Argenta Spaarbank SA/NV
Pre-stabilisation Period Announcement
Morgan Stanley Europe SE (contact: Morgan Stanley Debt Syndicate - Florian
Hessel; telephone: +496921661287) hereby gives notice, as Coordinating
Stabilisation Manager, that the Stabilisation Manager(s) named below may
stabilise the offer of the following securities in accordance with Commission
Delegated Regulation (EU) 2016/1052 of 8 March 2016 supplementing Regulation
(EU) No 596/2014.
Securities
Issuer: Argenta Spaarbank SA/NV
Guarantor (if any): N/A
Aggregate nominal amount: EUR Benchmark
Description: EUR • • % Callable Fixed-to-Fixed Reset Rate Green Senior Non-Preferred Notes due 2027
Offer price: TBD
Stabilisation
Stabilisation Manager(s): Morgan Stanley Europe SE
ABN AMRO Bank N.V.
BNP Paribas
ING Bank N.V., Belgian Branch
Stabilisation period expected to start on: 22 November 2022
Stabilisation period expected to end no later than: 29 December 2022
Existence, maximum size and conditions of use of over-allotment facility: The Stabilisation Manager(s) may over-allot the securities to the extent
permitted in accordance with applicable laws and rules.
Stabilisation trading venue: Luxembourg Stock Exchange, Regulated Market
In connection with the offer of the above securities, the Stabilisation
Manager(s) may over-allot the securities or effect transactions with a view to
supporting the market price of the securities during the stabilisation period
at a level higher than that which might otherwise prevail. However,
stabilisation may not necessarily occur and any stabilisation action, if
begun, may cease at any time. Any stabilisation action or over-allotment
shall be conducted in accordance with all applicable laws and rules.
This announcement is for information purposes only and does not constitute an
invitation or offer to underwrite, subscribe for or otherwise acquire or
dispose of any securities of the Issuer in any jurisdiction.

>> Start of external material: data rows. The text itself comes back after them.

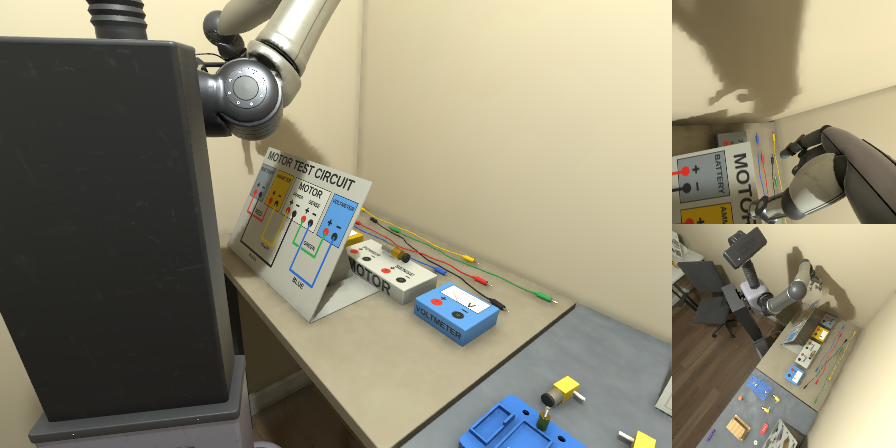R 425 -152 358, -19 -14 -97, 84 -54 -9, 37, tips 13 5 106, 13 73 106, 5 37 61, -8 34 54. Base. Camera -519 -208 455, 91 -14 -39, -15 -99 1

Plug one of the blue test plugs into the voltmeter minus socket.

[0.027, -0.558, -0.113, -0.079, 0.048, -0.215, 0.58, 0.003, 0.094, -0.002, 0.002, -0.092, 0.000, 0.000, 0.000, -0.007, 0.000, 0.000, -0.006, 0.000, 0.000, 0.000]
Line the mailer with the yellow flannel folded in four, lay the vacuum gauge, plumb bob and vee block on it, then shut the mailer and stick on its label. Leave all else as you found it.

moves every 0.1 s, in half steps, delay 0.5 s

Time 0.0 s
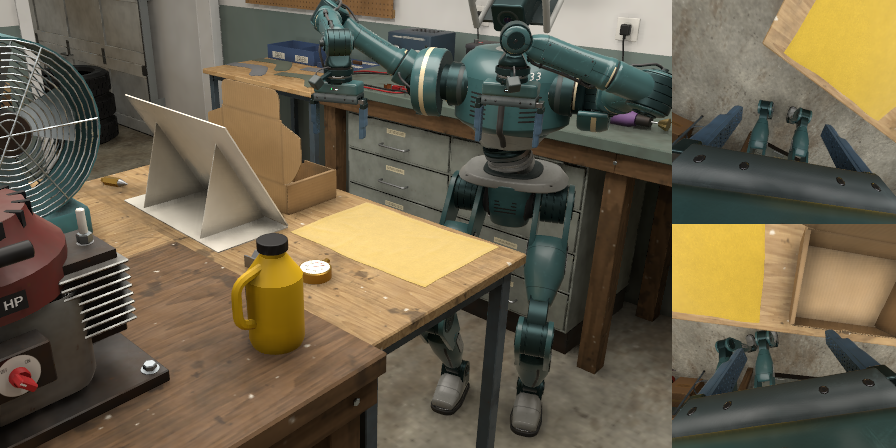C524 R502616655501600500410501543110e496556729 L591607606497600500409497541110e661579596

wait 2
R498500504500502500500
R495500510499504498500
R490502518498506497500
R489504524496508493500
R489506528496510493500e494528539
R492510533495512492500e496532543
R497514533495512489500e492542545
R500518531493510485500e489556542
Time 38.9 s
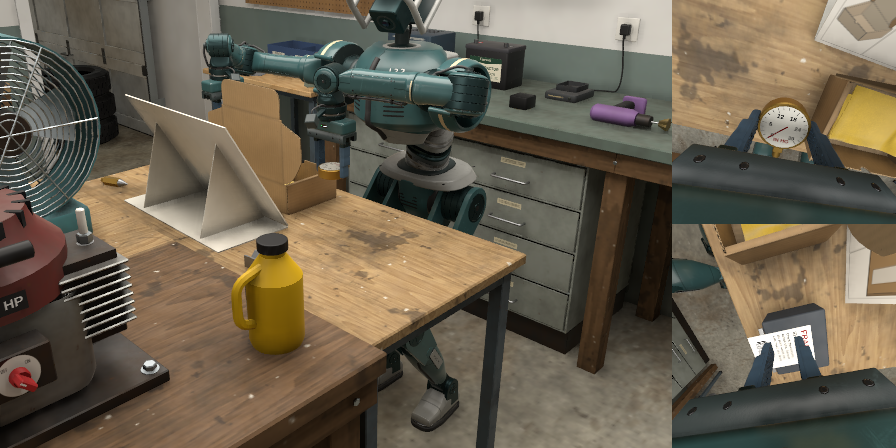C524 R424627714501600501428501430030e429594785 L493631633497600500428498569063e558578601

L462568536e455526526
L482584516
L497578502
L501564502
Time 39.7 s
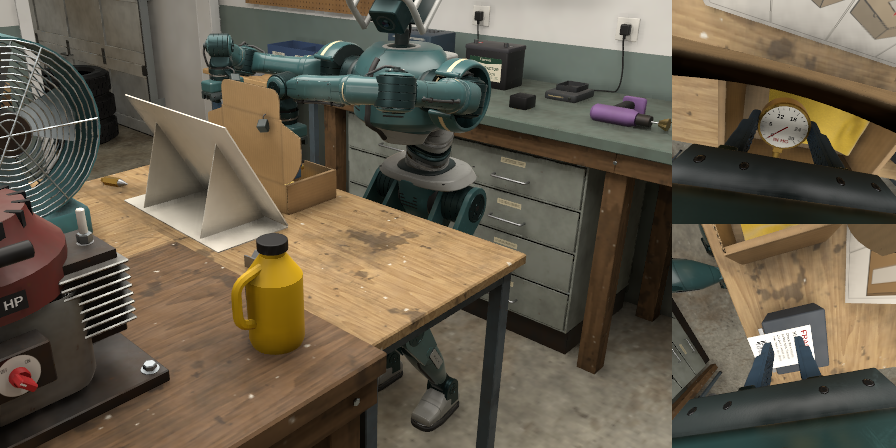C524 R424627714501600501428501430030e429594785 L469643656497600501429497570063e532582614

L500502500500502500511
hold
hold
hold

This announcement and the offer of the securities to which it relates are only
addressed to and directed at persons outside the United Kingdom and persons in
the United Kingdom who have professional experience in matters related to
investments or who are high net worth persons within article 12(5) of the
Financial Services and Markets Act 2000 (Financial Promotion) Order 2005 and
must not be acted on or relied on by other persons in the United Kingdom.
In addition, if and to the extent that this announcement is communicated in,
or the offer of the securities to which it relates is made in, any EEA Member
State or the United Kingdom (each, for the purposes of this provision, a
"Relevant State") before the publication of a prospectus in relation to the
securities which has been approved by the competent authority in that Relevant
State in accordance with Regulation (EU) 2017/1129 (the "Prospectus
Regulation") (or which has been approved by a competent authority in another
Relevant State and notified to the competent authority in that Relevant State
in accordance with the Prospectus Regulation), this announcement and the offer
are only addressed to and directed at persons in that Relevant State who are
qualified investors within the meaning of the Prospectus Regulation (or who
are other persons to whom the offer may lawfully be addressed) and must not be
acted on or relied on by other persons in that Relevant State.
This announcement is not an offer of securities for sale into the United
States. The securities have not been, and will not be, registered under the
United States Securities Act of 1933 and may not be offered or sold in the
United States absent registration or an exemption from registration. There
will be no public offer of securities in the United States.